Is that really what’s going on? Let’s explore that, shall we?

A Grain of Truth

First, I want to start by acknowledging that there are homes where Dad is not involved in the raising of the children. He has mentally assigned that to his wife. That’s woman’s work, he tells himself.

In other homes, Dad may believe that he should be involved but behaves more like a babysitter or mother’s helper. He’s content to do odd jobs in support of the parenting responsibility. But he’s not aware enough of the children’s needs to take care of them without being asked.

Yes, these are situations that need addressing and I’ll share some thoughts in a moment about how to approach this in your home. But I suspect that there are a lot of homes in which something else is really at the root of mom’s frustration.

What’s the Measure of Unfair?

Yes, being a mom is a huge job. My mother tells me that once you have children, you never really stop caring about them, worrying for them, and thinking about them. So far, my experience has proved this out. The mental burden of being a mom can be overwhelming at times!

But how do you go about determining if you are carrying an “unfair” burden? Perhaps you can list lots of things that you think and worry about on a daily basis that aren’t even on your husband’s radar. Does that necessarily mean that he’s not as involved as he should be?

What if he also has lots of things on his radar that aren’t on yours? Of course you can enumerate more of your own cares and concerns than your husband’s; you live inside your own head, not his!

Or, what if he is aware of the things you are aware of but he doesn’t feel them as a stress or a burden because they aren’t things that trouble him as much as they trouble you?

Better and Worse, or Different Priorities?

In the article linked above, one of the things the author mentions is that she knows who needs a haircut next and her husband doesn’t. Presumably she and her husband both see their children every day. And presumably they can both observe the length of the children’s hair.

So why does mom carry the haircut burden and dad doesn’t? Is it because he doesn’t love his children as much or doesn’t think that the children are his responsibility? Perhaps mom is just more bothered by shaggy hair than Dad is. Does that make him a negligent father?

In our home, I am the first one to start to feel antsy about the children’s hair when I can’t see the top of the boys’ ears. But my husband is the one to notice when the children need new shoes. And the last two children’s shoe purchases in our home were made by him.

Why does hair bother me and shoes bother him? Does that make one of us more godly or a better parent? Perhaps it is simply a matter of preference or personality.

Efficient Division of Labor

Even in homes where parents understand that raising the children is their mutual responsibility, division of labor is still a natural way to handle tasks.

If mom generally schedules and takes care of haircuts, it doesn’t make sense for dad to also have that task on his plate.
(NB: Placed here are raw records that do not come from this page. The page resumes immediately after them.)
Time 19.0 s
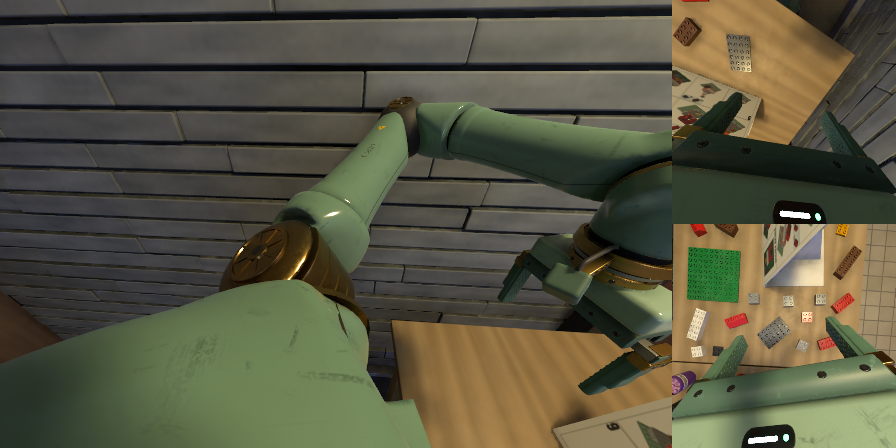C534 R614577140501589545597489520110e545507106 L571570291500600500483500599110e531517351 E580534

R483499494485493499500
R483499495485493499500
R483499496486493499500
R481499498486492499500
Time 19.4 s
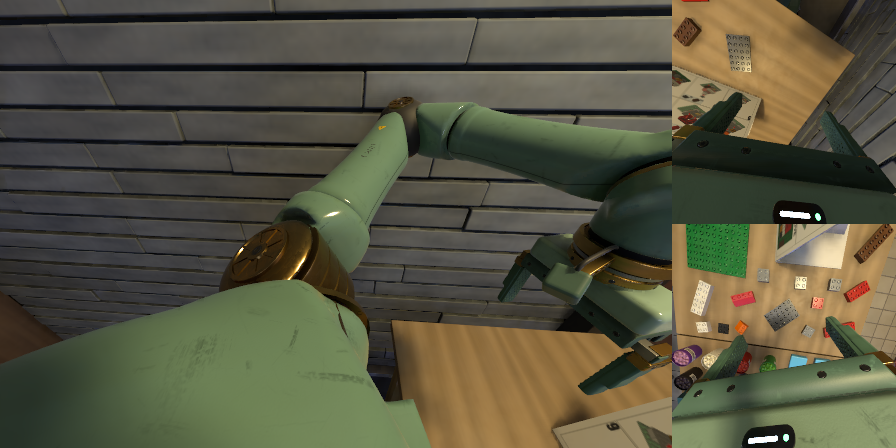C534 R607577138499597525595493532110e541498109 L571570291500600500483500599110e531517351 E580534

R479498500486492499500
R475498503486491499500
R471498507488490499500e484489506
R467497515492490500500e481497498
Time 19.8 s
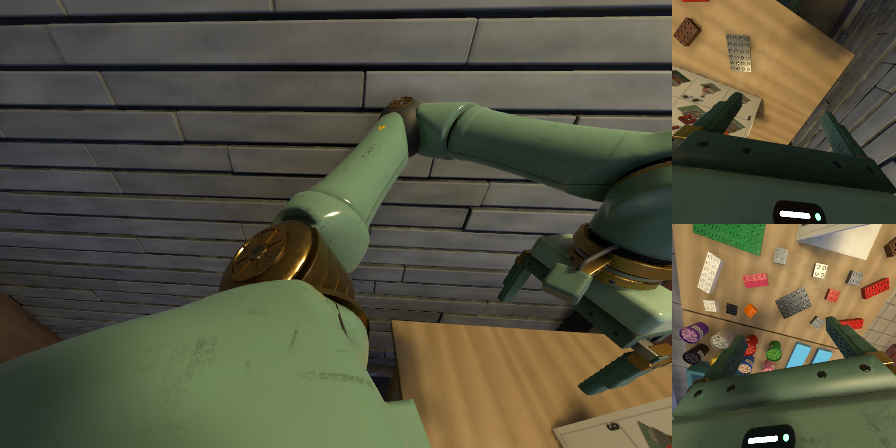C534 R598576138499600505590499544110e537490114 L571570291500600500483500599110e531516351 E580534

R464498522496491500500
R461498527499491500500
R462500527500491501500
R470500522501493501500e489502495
It doesn’t need to be a committee decision. It’s an inefficient use of resources for two people to be responsible for a one-person task.

My husband usually takes care of the bedtime routine around here. On the days when I need to do it, I always forget to have the children brush their teeth. Is that because I think tooth brushing is “man’s work” or because I don’t think it’s my job to help my children have healthy teeth?

It’s a task that my husband regularly handles well and so I have the freedom to not think about it. Instead, I can invest my energy in other things during that time of day. And thankfully, one of the kids usually reminds us of the procedure!

What Really Helps?

One of the benefits of division of labor is the opportunity to develop expertise in your fields of activity. Not to brag, but I have a pretty awesome laundry system nailed down.

Recently, my husband decided to just wash some laundry without being asked. He didn’t realize that the bucket of things soaking in the tub should have been rinsed before being added in with other things in the washing machine. His heart was in the right place. Turns out, though, it didn’t really feel helpful to have him be equally responsible for the laundry.

What feels helpful is for him to acknowledge and appreciate the time I’ve put into perfecting my method. When my husband asks what should be done with the clothes soaking in the tub, I could think “He’s so incompetent. Why doesn’t he take co-responsibility for the laundry?” Or, I could think, “I feel appreciated that he knows I’ve got a good system and he wants to check with the expert before proceeding!”

What to Do with Your Mental Workload

Are you feeling crushed under the weight of your mental workload? Are you concerned that your husband isn’t actually carrying his fair share? Here are some steps to take to work through this challenge.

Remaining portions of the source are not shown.